Map of Ukraine, showing the country' proposed borders. Prpared for the Paris Peace Conference at the end of World War I

Map of Ukraine, showing the country’ proposed borders. Prepared for the Paris Peace Conference at the end of World War I, 1918.

The Ukrainian Soviet Socialist Republic, also known as Soviet Ukraine, was one of the constituent republics of the Soviet Union. In 1923, its All-Ukrainian Academy of Sciences elected Hrushevsky as full member and he returned to Kyiv. He held the chair of Modern Ukrainian History and edited the journal Ukraïna from 1924 to 1930, the official publication of the historical section of the All-Ukrainian Academy of Sciences. By 1929, with the power of Stalinist operatives on the rise, attacks on Hrushevsky increased, for not adopting official Soviet Marxist interpretations. He was arrested in March 1931, subjected to constant surveillance, and forced to live in Moscow. Like many other Ukrainian intellectuals, most of his students and co-workers were arrested and repressed.

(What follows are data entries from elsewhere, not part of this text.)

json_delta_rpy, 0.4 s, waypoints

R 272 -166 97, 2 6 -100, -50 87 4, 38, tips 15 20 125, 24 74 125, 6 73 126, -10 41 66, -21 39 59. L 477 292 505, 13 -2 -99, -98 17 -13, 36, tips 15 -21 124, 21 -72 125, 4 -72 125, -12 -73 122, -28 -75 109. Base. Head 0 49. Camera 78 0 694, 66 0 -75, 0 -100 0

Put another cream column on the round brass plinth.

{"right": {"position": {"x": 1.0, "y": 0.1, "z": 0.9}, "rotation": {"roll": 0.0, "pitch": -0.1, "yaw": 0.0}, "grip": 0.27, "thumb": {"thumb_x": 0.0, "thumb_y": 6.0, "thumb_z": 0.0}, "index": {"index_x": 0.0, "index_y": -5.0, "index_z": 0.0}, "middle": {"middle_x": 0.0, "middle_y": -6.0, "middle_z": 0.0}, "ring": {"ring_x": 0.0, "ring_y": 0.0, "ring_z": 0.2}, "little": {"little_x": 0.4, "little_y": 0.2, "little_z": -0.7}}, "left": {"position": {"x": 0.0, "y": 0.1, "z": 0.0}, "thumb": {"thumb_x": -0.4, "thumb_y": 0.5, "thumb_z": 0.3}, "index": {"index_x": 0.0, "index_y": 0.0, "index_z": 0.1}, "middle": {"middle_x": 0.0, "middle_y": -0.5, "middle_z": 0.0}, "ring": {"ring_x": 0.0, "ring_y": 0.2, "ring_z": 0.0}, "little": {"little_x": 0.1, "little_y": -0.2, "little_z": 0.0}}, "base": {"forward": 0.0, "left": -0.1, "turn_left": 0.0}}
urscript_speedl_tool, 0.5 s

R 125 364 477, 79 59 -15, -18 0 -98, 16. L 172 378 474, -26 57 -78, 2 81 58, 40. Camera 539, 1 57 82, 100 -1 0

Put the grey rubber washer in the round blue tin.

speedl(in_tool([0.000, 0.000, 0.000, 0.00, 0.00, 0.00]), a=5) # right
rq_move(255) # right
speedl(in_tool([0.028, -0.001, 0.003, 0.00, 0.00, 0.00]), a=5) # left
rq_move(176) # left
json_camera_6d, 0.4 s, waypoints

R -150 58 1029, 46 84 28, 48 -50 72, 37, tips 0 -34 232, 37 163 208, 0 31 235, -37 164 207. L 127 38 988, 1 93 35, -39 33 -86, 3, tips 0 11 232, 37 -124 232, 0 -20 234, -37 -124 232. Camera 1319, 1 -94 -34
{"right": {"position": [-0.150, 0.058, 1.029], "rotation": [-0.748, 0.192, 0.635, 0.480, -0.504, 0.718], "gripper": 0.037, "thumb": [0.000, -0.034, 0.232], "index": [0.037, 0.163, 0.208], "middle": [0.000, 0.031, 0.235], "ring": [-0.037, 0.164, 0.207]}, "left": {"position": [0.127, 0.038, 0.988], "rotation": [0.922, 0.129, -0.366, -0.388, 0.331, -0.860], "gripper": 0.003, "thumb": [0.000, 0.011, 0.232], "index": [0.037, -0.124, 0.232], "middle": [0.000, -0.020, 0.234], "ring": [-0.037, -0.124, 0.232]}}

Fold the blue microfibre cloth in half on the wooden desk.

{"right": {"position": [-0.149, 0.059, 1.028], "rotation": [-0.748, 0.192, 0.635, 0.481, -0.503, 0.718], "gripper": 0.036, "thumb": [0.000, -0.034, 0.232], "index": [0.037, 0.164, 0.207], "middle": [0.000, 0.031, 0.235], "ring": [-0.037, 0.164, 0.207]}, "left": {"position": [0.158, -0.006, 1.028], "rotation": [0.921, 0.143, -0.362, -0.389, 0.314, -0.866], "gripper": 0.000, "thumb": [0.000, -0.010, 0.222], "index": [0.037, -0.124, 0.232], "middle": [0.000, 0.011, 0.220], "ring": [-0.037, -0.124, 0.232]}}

Many subsequently died, murdered by the Stalinist regime.  Hrushevsky himself died in suspicious circumstances, after what should have been minor surgery, in 1934.

I thought of Klaus-Detlev Grothusen several times these last weeks, how his eyes lit up when he played music composed by Tchaikovsky, or when he read poetry from Taras Shevchenko’s Kobzar, one of the seminal works of Ukrainian literature. But I also remember Grothusen’s discussion of the Stalinist system. He quoted Stalin himself, who tried to legitimize his methods by saying darkly that “Russians need a tsar.”

Stalin and Putin share the belief that coercion and autocracy are essential tools in their tool chest. Ukraine, a country that was brutally repressed by Stalin, is now attacked by Putin who seems determined to liquidate its ­independence. Ukraine is a viable nation state, Europe’s second-largest country, with 44 million Ukrainian citizens.  Let’s all help to make sure Ukraine endures and flourishes.